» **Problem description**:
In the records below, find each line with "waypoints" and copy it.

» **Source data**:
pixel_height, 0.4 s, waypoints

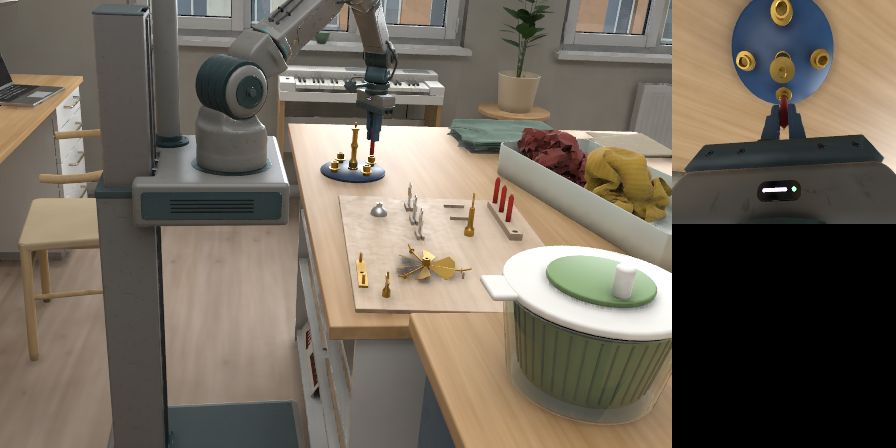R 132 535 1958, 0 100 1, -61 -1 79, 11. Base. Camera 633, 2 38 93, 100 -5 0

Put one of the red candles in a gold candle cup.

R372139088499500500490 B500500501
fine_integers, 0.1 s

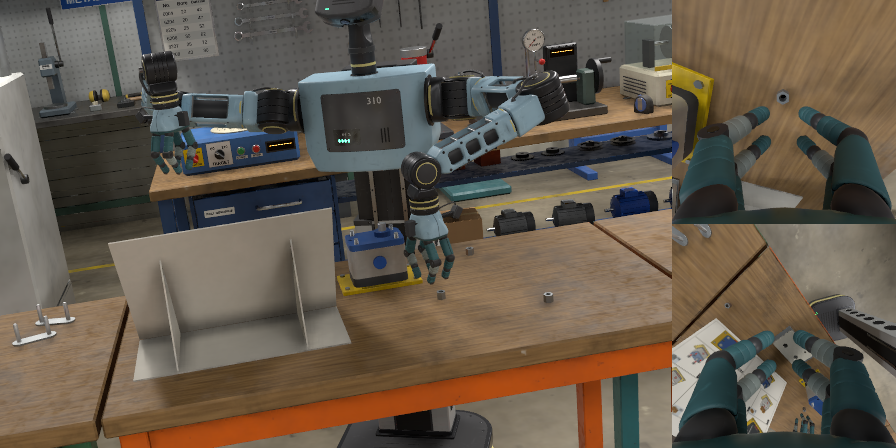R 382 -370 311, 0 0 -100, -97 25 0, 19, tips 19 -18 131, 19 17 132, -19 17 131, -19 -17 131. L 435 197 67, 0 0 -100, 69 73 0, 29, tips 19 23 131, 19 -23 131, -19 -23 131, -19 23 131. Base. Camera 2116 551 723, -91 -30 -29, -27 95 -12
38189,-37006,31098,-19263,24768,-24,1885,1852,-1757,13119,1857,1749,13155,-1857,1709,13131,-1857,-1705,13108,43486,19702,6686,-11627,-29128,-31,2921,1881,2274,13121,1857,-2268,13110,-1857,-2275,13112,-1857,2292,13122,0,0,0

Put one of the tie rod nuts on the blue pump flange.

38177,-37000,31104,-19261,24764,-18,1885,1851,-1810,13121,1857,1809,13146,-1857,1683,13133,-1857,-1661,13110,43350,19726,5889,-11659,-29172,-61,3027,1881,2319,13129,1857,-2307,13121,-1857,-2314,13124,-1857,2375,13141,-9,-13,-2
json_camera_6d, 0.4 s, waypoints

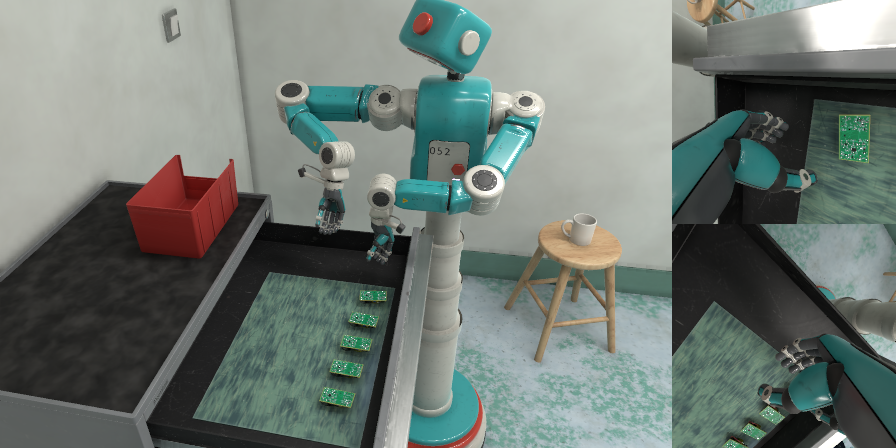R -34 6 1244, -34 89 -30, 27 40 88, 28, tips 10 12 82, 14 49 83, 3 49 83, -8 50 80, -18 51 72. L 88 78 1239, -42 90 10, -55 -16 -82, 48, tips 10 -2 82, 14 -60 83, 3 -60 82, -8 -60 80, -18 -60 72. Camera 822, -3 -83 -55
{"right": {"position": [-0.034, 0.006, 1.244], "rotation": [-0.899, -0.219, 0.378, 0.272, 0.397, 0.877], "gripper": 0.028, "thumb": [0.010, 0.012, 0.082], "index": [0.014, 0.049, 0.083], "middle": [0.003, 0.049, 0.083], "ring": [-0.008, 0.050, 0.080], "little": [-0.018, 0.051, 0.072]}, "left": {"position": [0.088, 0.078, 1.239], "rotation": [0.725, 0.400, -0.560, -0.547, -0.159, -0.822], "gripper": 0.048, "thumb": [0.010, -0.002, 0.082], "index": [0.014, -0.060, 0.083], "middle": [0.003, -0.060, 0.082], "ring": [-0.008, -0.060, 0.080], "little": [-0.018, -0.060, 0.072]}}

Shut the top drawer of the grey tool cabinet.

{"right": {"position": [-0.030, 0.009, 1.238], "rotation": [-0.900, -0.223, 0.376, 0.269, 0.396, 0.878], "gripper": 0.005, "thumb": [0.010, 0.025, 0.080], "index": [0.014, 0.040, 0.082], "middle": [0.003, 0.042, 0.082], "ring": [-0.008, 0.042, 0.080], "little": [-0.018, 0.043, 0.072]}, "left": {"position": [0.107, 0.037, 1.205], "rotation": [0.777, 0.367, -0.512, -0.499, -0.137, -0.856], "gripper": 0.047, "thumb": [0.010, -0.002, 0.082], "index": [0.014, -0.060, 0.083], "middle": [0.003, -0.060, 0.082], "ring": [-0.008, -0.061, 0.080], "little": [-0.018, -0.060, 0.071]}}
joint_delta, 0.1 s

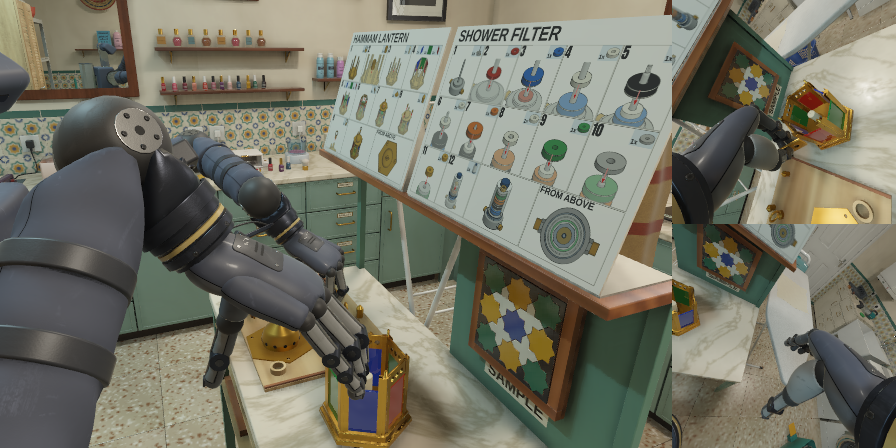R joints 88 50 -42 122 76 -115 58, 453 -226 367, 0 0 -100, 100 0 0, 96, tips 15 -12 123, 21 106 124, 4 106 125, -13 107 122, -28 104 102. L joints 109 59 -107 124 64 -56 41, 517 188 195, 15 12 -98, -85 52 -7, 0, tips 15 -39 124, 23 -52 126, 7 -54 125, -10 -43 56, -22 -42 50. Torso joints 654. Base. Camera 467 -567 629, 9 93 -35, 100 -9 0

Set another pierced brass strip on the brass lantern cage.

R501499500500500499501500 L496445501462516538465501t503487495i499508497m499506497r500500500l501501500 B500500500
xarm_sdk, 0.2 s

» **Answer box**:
pixel_height, 0.4 s, waypoints
json_camera_6d, 0.4 s, waypoints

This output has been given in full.